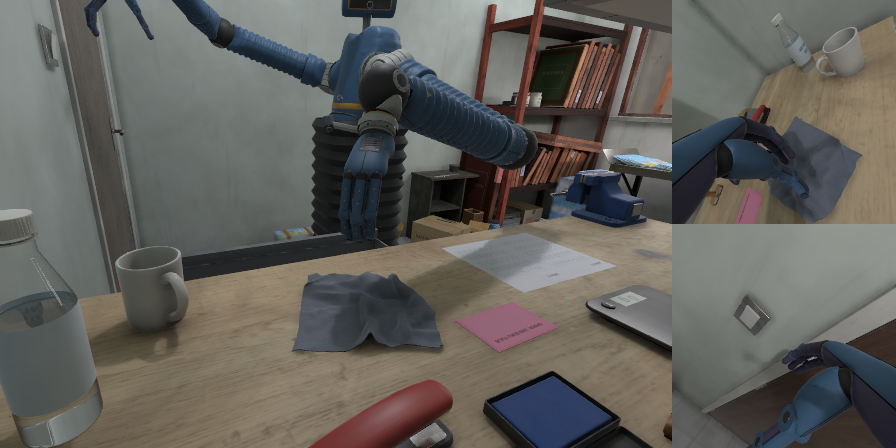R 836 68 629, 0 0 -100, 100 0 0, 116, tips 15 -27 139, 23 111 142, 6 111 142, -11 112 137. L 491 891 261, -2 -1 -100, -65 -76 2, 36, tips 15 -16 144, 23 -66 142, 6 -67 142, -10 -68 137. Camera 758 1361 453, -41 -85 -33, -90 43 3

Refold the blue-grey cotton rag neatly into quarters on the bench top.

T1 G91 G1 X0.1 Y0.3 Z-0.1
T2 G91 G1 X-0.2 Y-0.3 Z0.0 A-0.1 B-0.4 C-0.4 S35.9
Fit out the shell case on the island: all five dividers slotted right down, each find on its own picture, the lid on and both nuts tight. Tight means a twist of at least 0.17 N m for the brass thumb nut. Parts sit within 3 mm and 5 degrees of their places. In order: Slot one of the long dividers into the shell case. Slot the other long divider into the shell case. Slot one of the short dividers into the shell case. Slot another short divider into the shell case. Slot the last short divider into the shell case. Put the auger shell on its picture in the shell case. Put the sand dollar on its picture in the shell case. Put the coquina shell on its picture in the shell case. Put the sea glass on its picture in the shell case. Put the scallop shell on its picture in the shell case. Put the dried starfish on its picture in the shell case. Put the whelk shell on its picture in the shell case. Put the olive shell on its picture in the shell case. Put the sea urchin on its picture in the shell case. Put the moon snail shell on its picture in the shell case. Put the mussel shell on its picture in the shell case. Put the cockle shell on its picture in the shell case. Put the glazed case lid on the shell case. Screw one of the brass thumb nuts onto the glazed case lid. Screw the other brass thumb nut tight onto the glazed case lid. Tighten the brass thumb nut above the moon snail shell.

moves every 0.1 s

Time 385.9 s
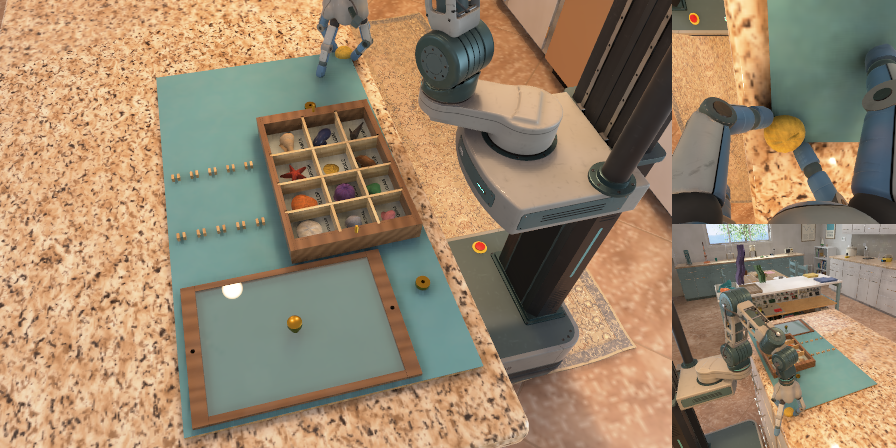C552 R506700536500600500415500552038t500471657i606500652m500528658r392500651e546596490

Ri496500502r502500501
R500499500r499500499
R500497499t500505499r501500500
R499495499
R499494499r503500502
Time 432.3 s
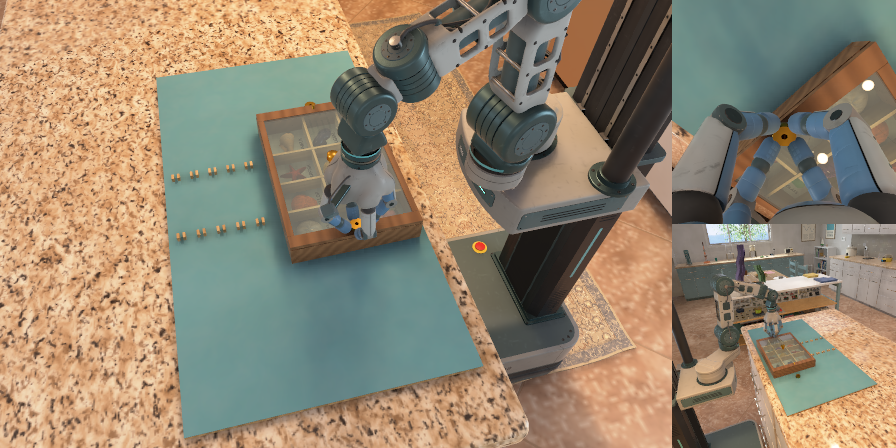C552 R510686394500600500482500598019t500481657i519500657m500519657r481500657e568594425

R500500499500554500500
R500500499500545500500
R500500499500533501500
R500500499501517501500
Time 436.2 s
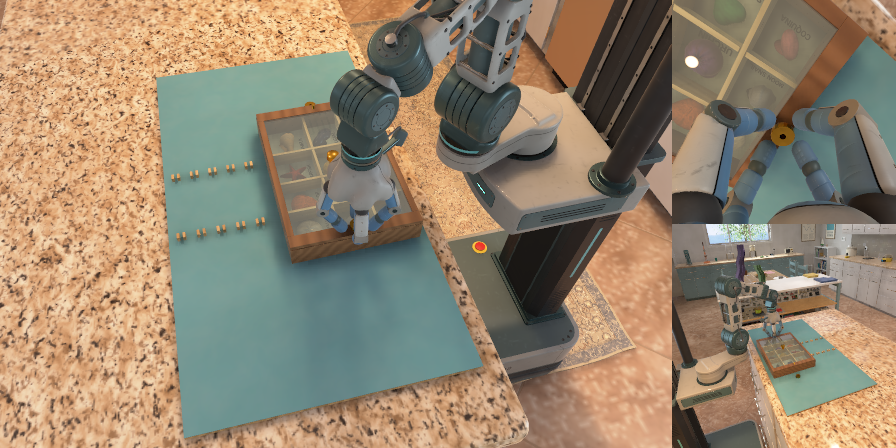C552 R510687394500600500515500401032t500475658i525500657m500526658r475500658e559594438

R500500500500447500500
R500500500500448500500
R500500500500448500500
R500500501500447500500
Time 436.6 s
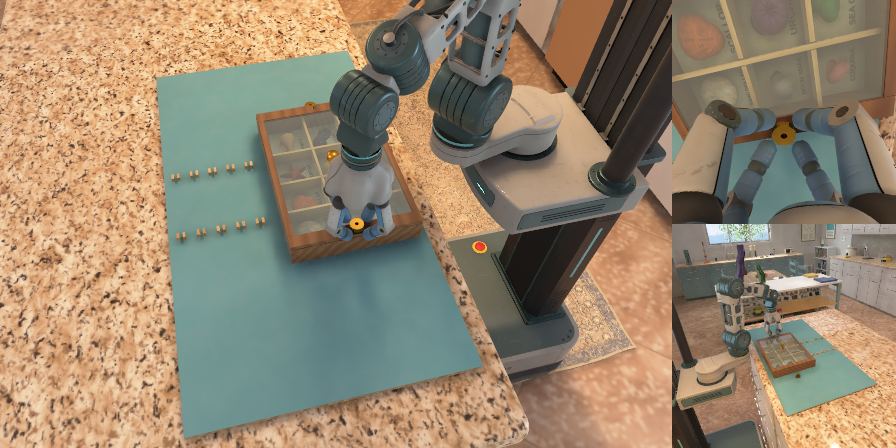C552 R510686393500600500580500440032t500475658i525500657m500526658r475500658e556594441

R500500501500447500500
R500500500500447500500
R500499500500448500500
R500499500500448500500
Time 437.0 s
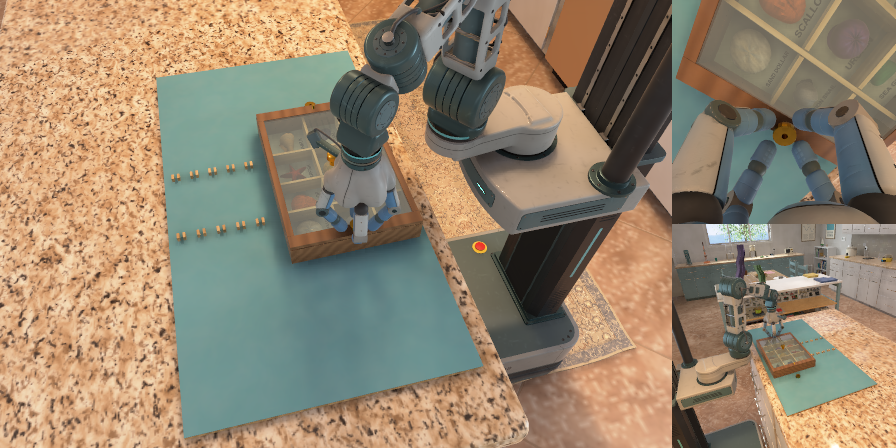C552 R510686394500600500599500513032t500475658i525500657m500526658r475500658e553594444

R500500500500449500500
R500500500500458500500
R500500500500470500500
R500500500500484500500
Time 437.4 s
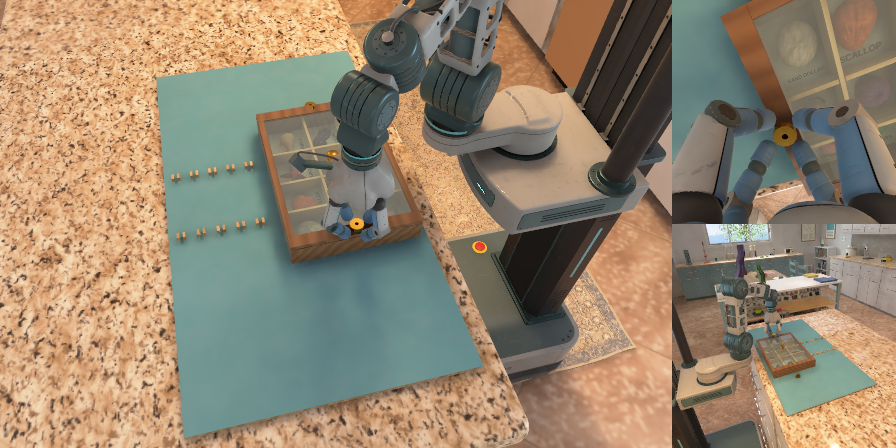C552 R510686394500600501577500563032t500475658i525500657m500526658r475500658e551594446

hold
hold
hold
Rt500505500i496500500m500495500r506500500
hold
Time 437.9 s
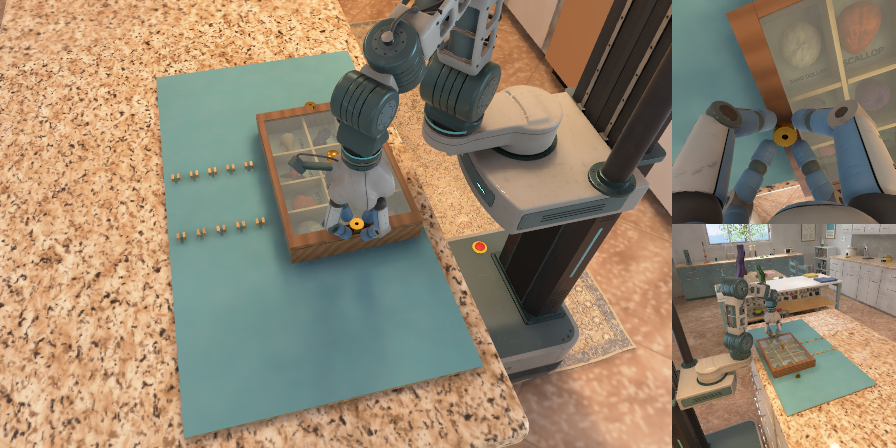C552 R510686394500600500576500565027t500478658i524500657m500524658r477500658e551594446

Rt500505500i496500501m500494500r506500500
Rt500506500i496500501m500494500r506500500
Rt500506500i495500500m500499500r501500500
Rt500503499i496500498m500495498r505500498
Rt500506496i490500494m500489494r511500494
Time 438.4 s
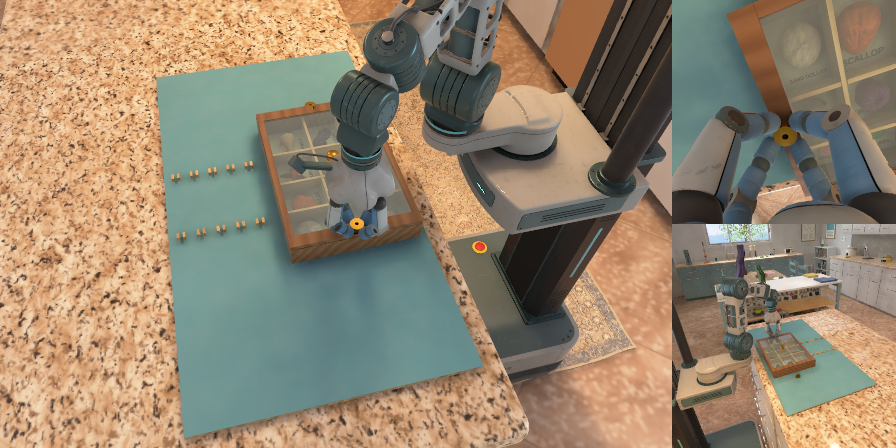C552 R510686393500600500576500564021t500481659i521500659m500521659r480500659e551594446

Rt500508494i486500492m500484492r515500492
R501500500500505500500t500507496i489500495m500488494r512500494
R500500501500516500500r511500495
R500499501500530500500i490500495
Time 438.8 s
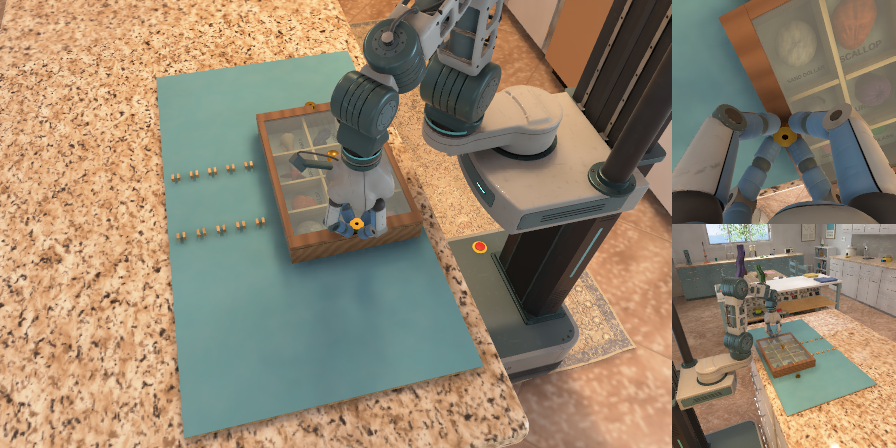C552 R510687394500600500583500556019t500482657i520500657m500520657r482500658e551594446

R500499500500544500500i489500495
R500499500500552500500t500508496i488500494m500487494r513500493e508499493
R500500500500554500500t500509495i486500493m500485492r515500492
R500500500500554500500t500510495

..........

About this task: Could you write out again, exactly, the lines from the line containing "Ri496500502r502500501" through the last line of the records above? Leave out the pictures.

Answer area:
Ri496500502r502500501
R500499500r499500499
R500497499t500505499r501500500
R499495499
R499494499r503500502
Time 432.3 s
C552 R510686394500600500482500598019t500481657i519500657m500519657r481500657e568594425

R500500499500554500500
R500500499500545500500
R500500499500533501500
R500500499501517501500
Time 436.2 s
C552 R510687394500600500515500401032t500475658i525500657m500526658r475500658e559594438

R500500500500447500500
R500500500500448500500
R500500500500448500500
R500500501500447500500
Time 436.6 s
C552 R510686393500600500580500440032t500475658i525500657m500526658r475500658e556594441

R500500501500447500500
R500500500500447500500
R500499500500448500500
R500499500500448500500
Time 437.0 s
C552 R510686394500600500599500513032t500475658i525500657m500526658r475500658e553594444

R500500500500449500500
R500500500500458500500
R500500500500470500500
R500500500500484500500
Time 437.4 s
C552 R510686394500600501577500563032t500475658i525500657m500526658r475500658e551594446

hold
hold
hold
Rt500505500i496500500m500495500r506500500
hold
Time 437.9 s
C552 R510686394500600500576500565027t500478658i524500657m500524658r477500658e551594446

Rt500505500i496500501m500494500r506500500
Rt500506500i496500501m500494500r506500500
Rt500506500i495500500m500499500r501500500
Rt500503499i496500498m500495498r505500498
Rt500506496i490500494m500489494r511500494
Time 438.4 s
C552 R510686393500600500576500564021t500481659i521500659m500521659r480500659e551594446

Rt500508494i486500492m500484492r515500492
R501500500500505500500t500507496i489500495m500488494r512500494
R500500501500516500500r511500495
R500499501500530500500i490500495
Time 438.8 s
C552 R510687394500600500583500556019t500482657i520500657m500520657r482500658e551594446

R500499500500544500500i489500495
R500499500500552500500t500508496i488500494m500487494r513500493e508499493
R500500500500554500500t500509495i486500493m500485492r515500492
R500500500500554500500t500510495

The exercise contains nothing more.